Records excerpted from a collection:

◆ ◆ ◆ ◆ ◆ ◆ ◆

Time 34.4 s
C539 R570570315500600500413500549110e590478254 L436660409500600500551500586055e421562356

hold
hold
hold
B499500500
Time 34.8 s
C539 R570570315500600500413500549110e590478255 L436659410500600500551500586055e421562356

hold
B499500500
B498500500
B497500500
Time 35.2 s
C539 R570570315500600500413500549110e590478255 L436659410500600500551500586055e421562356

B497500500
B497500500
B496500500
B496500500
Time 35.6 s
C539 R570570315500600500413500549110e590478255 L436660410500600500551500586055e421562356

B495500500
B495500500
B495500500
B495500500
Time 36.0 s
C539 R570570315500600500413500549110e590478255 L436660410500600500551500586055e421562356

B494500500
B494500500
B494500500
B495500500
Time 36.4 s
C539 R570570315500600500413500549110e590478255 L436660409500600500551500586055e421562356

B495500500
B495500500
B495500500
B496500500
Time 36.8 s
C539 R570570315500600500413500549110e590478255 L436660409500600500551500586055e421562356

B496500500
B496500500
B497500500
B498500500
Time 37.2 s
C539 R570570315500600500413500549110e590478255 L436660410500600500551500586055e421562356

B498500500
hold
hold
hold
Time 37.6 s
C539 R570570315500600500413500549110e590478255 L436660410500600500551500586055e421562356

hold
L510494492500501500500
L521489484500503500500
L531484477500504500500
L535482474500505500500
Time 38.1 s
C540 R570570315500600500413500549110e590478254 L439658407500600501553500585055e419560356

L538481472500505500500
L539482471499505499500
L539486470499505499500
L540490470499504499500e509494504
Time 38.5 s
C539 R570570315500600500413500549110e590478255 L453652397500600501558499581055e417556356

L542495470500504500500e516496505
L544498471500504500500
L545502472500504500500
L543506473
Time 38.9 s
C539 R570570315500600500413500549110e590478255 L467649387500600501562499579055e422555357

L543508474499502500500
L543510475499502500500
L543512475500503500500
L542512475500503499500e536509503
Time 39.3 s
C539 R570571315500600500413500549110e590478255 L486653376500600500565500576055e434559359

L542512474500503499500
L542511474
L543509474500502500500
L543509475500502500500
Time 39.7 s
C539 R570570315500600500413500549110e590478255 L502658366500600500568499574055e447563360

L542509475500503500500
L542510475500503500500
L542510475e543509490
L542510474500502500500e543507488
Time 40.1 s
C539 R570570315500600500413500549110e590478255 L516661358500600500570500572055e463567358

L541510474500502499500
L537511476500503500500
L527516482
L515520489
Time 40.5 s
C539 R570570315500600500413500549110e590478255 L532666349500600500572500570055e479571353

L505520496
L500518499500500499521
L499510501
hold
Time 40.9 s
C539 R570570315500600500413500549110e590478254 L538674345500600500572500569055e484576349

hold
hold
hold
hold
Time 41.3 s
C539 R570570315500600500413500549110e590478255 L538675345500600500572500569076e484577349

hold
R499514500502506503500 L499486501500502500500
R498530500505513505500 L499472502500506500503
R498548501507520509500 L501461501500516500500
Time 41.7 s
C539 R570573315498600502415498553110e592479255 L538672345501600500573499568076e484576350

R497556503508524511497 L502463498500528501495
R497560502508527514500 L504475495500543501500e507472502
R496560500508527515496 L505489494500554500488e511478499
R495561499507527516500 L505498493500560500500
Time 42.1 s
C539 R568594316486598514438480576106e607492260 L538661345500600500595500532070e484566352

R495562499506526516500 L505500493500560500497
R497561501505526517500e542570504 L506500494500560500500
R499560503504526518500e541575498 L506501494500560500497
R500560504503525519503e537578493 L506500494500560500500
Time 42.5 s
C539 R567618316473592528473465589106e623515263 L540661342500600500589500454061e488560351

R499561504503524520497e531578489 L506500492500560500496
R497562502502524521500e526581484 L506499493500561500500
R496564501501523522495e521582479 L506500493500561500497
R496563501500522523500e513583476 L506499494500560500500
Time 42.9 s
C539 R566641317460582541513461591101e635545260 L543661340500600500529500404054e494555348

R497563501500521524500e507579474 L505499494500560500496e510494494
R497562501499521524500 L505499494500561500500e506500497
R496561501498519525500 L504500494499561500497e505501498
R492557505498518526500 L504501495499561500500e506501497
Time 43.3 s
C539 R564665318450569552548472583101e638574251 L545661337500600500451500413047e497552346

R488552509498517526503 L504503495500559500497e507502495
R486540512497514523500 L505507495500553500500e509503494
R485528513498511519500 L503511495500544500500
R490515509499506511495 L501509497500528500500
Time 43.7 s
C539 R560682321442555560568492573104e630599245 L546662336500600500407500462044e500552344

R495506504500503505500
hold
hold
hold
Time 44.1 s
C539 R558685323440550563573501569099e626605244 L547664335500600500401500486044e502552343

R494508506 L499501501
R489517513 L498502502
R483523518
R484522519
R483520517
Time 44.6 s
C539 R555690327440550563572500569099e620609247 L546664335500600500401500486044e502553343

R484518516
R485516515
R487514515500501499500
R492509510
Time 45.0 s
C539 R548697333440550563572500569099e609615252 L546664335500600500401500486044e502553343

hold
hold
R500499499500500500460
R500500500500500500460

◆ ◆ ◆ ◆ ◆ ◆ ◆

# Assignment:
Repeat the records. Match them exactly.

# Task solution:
Time 34.4 s
C539 R570570315500600500413500549110e590478254 L436660409500600500551500586055e421562356

hold
hold
hold
B499500500
Time 34.8 s
C539 R570570315500600500413500549110e590478255 L436659410500600500551500586055e421562356

hold
B499500500
B498500500
B497500500
Time 35.2 s
C539 R570570315500600500413500549110e590478255 L436659410500600500551500586055e421562356

B497500500
B497500500
B496500500
B496500500
Time 35.6 s
C539 R570570315500600500413500549110e590478255 L436660410500600500551500586055e421562356

B495500500
B495500500
B495500500
B495500500
Time 36.0 s
C539 R570570315500600500413500549110e590478255 L436660410500600500551500586055e421562356

B494500500
B494500500
B494500500
B495500500
Time 36.4 s
C539 R570570315500600500413500549110e590478255 L436660409500600500551500586055e421562356

B495500500
B495500500
B495500500
B496500500
Time 36.8 s
C539 R570570315500600500413500549110e590478255 L436660409500600500551500586055e421562356

B496500500
B496500500
B497500500
B498500500
Time 37.2 s
C539 R570570315500600500413500549110e590478255 L436660410500600500551500586055e421562356

B498500500
hold
hold
hold
Time 37.6 s
C539 R570570315500600500413500549110e590478255 L436660410500600500551500586055e421562356

hold
L510494492500501500500
L521489484500503500500
L531484477500504500500
L535482474500505500500
Time 38.1 s
C540 R570570315500600500413500549110e590478254 L439658407500600501553500585055e419560356

L538481472500505500500
L539482471499505499500
L539486470499505499500
L540490470499504499500e509494504
Time 38.5 s
C539 R570570315500600500413500549110e590478255 L453652397500600501558499581055e417556356

L542495470500504500500e516496505
L544498471500504500500
L545502472500504500500
L543506473
Time 38.9 s
C539 R570570315500600500413500549110e590478255 L467649387500600501562499579055e422555357

L543508474499502500500
L543510475499502500500
L543512475500503500500
L542512475500503499500e536509503
Time 39.3 s
C539 R570571315500600500413500549110e590478255 L486653376500600500565500576055e434559359

L542512474500503499500
L542511474
L543509474500502500500
L543509475500502500500
Time 39.7 s
C539 R570570315500600500413500549110e590478255 L502658366500600500568499574055e447563360

L542509475500503500500
L542510475500503500500
L542510475e543509490
L542510474500502500500e543507488
Time 40.1 s
C539 R570570315500600500413500549110e590478255 L516661358500600500570500572055e463567358

L541510474500502499500
L537511476500503500500
L527516482
L515520489
Time 40.5 s
C539 R570570315500600500413500549110e590478255 L532666349500600500572500570055e479571353

L505520496
L500518499500500499521
L499510501
hold
Time 40.9 s
C539 R570570315500600500413500549110e590478254 L538674345500600500572500569055e484576349

hold
hold
hold
hold
Time 41.3 s
C539 R570570315500600500413500549110e590478255 L538675345500600500572500569076e484577349

hold
R499514500502506503500 L499486501500502500500
R498530500505513505500 L499472502500506500503
R498548501507520509500 L501461501500516500500
Time 41.7 s
C539 R570573315498600502415498553110e592479255 L538672345501600500573499568076e484576350

R497556503508524511497 L502463498500528501495
R497560502508527514500 L504475495500543501500e507472502
R496560500508527515496 L505489494500554500488e511478499
R495561499507527516500 L505498493500560500500
Time 42.1 s
C539 R568594316486598514438480576106e607492260 L538661345500600500595500532070e484566352

R495562499506526516500 L505500493500560500497
R497561501505526517500e542570504 L506500494500560500500
R499560503504526518500e541575498 L506501494500560500497
R500560504503525519503e537578493 L506500494500560500500
Time 42.5 s
C539 R567618316473592528473465589106e623515263 L540661342500600500589500454061e488560351

R499561504503524520497e531578489 L506500492500560500496
R497562502502524521500e526581484 L506499493500561500500
R496564501501523522495e521582479 L506500493500561500497
R496563501500522523500e513583476 L506499494500560500500
Time 42.9 s
C539 R566641317460582541513461591101e635545260 L543661340500600500529500404054e494555348

R497563501500521524500e507579474 L505499494500560500496e510494494
R497562501499521524500 L505499494500561500500e506500497
R496561501498519525500 L504500494499561500497e505501498
R492557505498518526500 L504501495499561500500e506501497
Time 43.3 s
C539 R564665318450569552548472583101e638574251 L545661337500600500451500413047e497552346

R488552509498517526503 L504503495500559500497e507502495
R486540512497514523500 L505507495500553500500e509503494
R485528513498511519500 L503511495500544500500
R490515509499506511495 L501509497500528500500
Time 43.7 s
C539 R560682321442555560568492573104e630599245 L546662336500600500407500462044e500552344

R495506504500503505500
hold
hold
hold
Time 44.1 s
C539 R558685323440550563573501569099e626605244 L547664335500600500401500486044e502552343

R494508506 L499501501
R489517513 L498502502
R483523518
R484522519
R483520517
Time 44.6 s
C539 R555690327440550563572500569099e620609247 L546664335500600500401500486044e502553343

R484518516
R485516515
R487514515500501499500
R492509510
Time 45.0 s
C539 R548697333440550563572500569099e609615252 L546664335500600500401500486044e502553343

hold
hold
R500499499500500500460
R500500500500500500460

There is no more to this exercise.